I- Para efeitos do artigo 697.º, n.º 1, do CPC, a decisão a rever é a que conhece material e definitivamente do mérito da causa.


II- O Supremo Tribunal de Justiça, quando se limita a não admitir recurso de revista excepcional, por não verificados os respectivos pressupostos, é incompetente para conhecer de recurso extraordinário de revisão.

Decisão Texto Integral:

Processo n.º 283/18.0T8CLD.C1.S2-A


Recurso extraordinário de revisão


Relator: Conselheiro Domingos Morais


Adjuntos Concelheiro Júlio Gomes


Conselheiro Ramalho Pinto


Acordam os Juízes na Secção Social do Supremo Tribunal de Justiça


I. - Relatório


1. - AA instaurou acção especial emergente de acidente de trabalho, contra Generali Seguros, S.A., e Motalog, S.A..

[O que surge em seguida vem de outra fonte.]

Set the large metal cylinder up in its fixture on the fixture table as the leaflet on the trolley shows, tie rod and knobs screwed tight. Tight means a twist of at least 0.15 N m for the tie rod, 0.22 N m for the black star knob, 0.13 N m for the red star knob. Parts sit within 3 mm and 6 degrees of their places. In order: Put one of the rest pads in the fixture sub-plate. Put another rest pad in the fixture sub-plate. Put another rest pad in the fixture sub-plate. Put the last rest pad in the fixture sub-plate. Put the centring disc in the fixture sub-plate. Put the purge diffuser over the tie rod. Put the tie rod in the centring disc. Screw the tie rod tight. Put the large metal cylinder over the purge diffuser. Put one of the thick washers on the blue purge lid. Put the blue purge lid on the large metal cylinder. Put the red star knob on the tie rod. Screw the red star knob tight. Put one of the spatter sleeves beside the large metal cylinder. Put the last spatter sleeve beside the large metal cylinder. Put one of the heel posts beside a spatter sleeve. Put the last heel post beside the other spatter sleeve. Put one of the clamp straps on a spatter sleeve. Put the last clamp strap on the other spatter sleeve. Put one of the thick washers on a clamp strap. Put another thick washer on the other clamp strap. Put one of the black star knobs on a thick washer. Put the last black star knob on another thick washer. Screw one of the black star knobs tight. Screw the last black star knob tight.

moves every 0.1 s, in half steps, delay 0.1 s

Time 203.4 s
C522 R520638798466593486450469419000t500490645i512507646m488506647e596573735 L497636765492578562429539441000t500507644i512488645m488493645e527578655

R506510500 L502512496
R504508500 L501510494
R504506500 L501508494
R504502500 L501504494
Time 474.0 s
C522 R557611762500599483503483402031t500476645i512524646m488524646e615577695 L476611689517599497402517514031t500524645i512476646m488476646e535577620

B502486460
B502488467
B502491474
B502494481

Por sentença de 12.05.2021 (rectificada pelo despacho de 15.07.2021), o Tribunal de 1.ª Instância decidiu:


Pelo exposto, julgo parcialmente procedente, por parcialmente provada, a presente acção e, em consequência:


1. Fixo ao A., AA, a incapacidade permanente parcial de 75% (50% x 1,5), com incapacidade absoluta para o trabalho habitual (IPP com IPATH), desde 23/7/2019.

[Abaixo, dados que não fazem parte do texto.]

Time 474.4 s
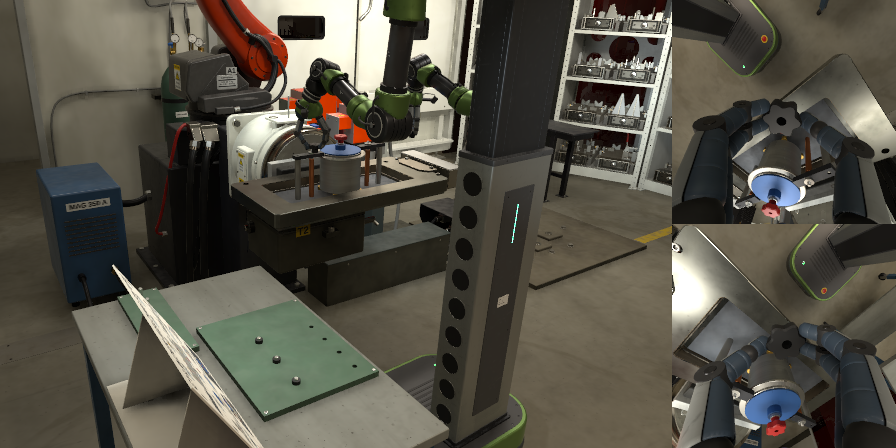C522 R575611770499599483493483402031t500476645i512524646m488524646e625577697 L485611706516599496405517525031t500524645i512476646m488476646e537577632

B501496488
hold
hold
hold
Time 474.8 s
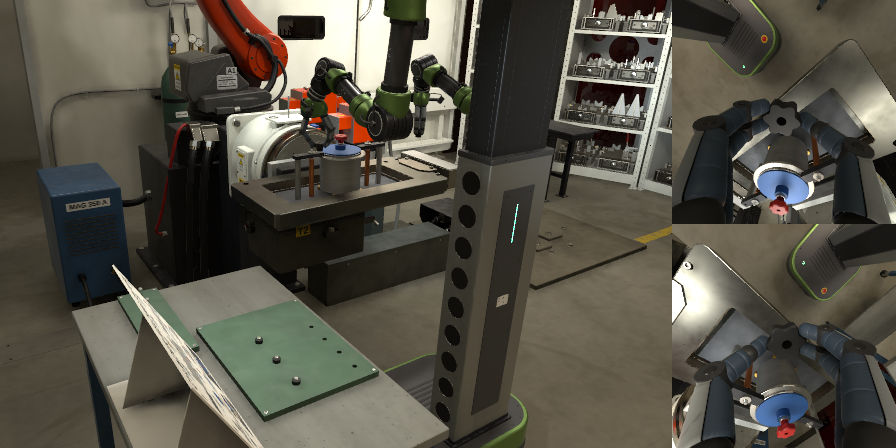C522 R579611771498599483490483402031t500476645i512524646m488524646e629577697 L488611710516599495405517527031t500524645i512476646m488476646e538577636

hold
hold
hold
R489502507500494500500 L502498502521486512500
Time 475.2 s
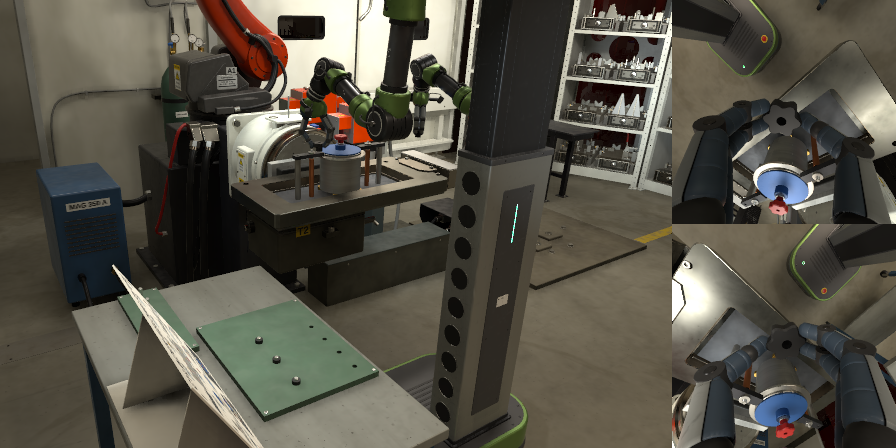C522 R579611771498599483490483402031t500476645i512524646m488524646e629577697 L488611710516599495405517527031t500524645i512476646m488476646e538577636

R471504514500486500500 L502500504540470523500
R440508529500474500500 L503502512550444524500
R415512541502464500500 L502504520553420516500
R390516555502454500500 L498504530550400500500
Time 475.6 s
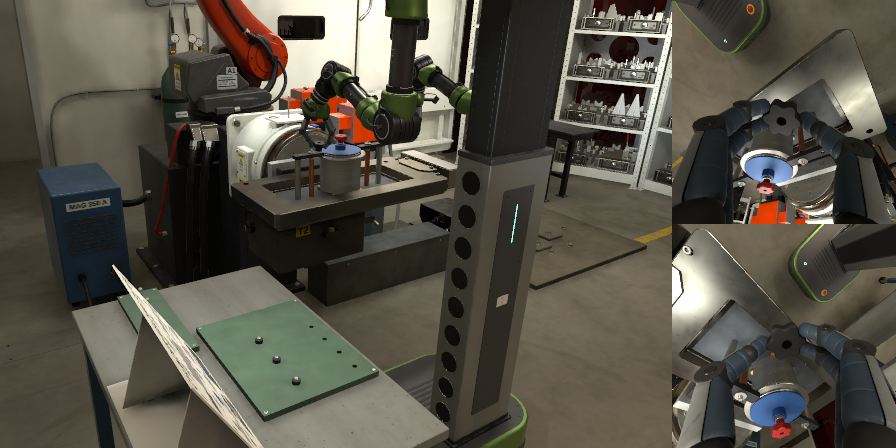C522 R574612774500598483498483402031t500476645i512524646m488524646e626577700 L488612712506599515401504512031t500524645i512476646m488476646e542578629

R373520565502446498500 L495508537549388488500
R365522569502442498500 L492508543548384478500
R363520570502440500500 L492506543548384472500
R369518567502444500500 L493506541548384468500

2. Condeno a R. “Generali Seguros, S.A. " a pagar ao A.:


a) a quantia de € 19.113,29 (dezanove mil, cento e treze Euros e vinte e nove cêntimos), a título de indemnização relativa aos períodos de incapacidade temporárias, encontrando-se por liquidar a quantia de € 151,31 (cento e cinquenta e um Euros e trinta e um cêntimos), sem prejuízo do direito de regresso sobre a R. "Motalog";


b) a pensão anual e vitalícia no valor de € 6.976,89 (seis mil, novecentos e setenta e seis Euros e oitenta e nove cêntimos), desde 23/7/2019, sem prejuízo do direito de regresso sobre a R. "Motalog", a ser paga na proporção de 1/14 até ao 3.ºdia de cada mês, sendo os subsídios de férias e de Natal, na mesma proporção, pagos em Junho e Novembro;


O montante actualizado desta pensão a cargo da R., desde 1/1/2020, é de € 7.025,73 (sete mil, vinte e cinco Euros e sessenta e três cêntimos).


c) o subsídio por elevada incapacidade permanente no valor de € 5.144,32 (cinco mil, cento e quarenta e quatro Euros e trinta e dois cêntimos);


d) a quantia de € 32,00 (trinta e dois Euros), a título de deslocações;


e) a quantia de € 1.000,00 (mil Euros), a título de reembolso pela aquisição de um veículo automóvel;


f) a quantia de € 72,40 (setenta e dois Euros e quarenta cêntimos), a título de reembolso das despesas com consulta e tratamentos;


g) juros de mora sobre as prestações supra atribuídas e em atraso, vencidos e vincendos, à taxa anual de 4%, até integral pagamento;


h) condeno a R. a fornecer ao A. um acessório para colocar no fogão que segure os tachos e as frigideiras e um acessório para a bancada da cozinha que permita segurar alimentos e objectos


i) absolvo a R. do mais peticionado pelo A.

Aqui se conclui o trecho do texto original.